The work introduced by this thesis presents two contributions in the field of crowd density calculation.
The first contribution based on using heat signature in human density calculations with adding two enhancements on previous researches. The two enhancements summarized as dividing the video frames into near and far parts and dividing the temperature of the human shield into two ranges for covered and uncovered skin.

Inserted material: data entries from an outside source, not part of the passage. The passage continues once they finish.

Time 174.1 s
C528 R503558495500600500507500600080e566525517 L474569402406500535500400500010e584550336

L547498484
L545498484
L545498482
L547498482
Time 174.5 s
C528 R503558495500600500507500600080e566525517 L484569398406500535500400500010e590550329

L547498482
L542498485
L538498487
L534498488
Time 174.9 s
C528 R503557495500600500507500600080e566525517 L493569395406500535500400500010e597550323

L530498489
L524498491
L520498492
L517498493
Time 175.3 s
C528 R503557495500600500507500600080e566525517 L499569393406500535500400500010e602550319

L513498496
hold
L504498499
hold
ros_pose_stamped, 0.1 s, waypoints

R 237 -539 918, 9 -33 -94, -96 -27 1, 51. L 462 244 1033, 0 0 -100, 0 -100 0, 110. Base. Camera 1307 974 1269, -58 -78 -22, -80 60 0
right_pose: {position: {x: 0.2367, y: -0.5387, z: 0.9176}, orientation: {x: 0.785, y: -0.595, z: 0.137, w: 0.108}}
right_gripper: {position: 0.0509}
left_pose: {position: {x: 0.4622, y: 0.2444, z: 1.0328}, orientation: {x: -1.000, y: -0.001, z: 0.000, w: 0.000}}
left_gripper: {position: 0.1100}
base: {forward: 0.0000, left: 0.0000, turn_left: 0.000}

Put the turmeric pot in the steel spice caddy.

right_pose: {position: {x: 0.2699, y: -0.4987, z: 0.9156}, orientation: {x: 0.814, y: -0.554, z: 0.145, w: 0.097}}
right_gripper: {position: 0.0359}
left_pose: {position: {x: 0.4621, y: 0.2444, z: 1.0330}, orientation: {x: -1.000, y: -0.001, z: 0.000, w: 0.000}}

The second contribution is based on combining a background subtraction technique for motion analysis with frame differencing to detect human motion density percentage. In addition, the threshold used in motion analysis methodology is calculated from the motion speed value. A proposed approach in this research is to use the relation between speed and density value to obtain the required speed value without applying the object tracking technique. So, the density value obtained from the heat technique used to detect the speed of moving persons. The results of that comparison showed the high accuracy of the proposed approaches and suggested enhancements for both heat signature and motion analysis crowd estimations that matched the results of manual estimation. The system is capable of estimating the density of any crowd (homogenous or non-homogeneous) also offered accurate crowd classification results that were checked by watching the videos. Using the GUI developed crowd dynamics can be observed to detect any abnormal changes in crowd state. The integration of two different approaches (heat signature and motion analysis) guarantees an accurate refinement of false positives of both.
Last, but not least, the system has the following advantages over it
. No user input is required in real time work of the system
The system does not depend on a specific direction of people motion.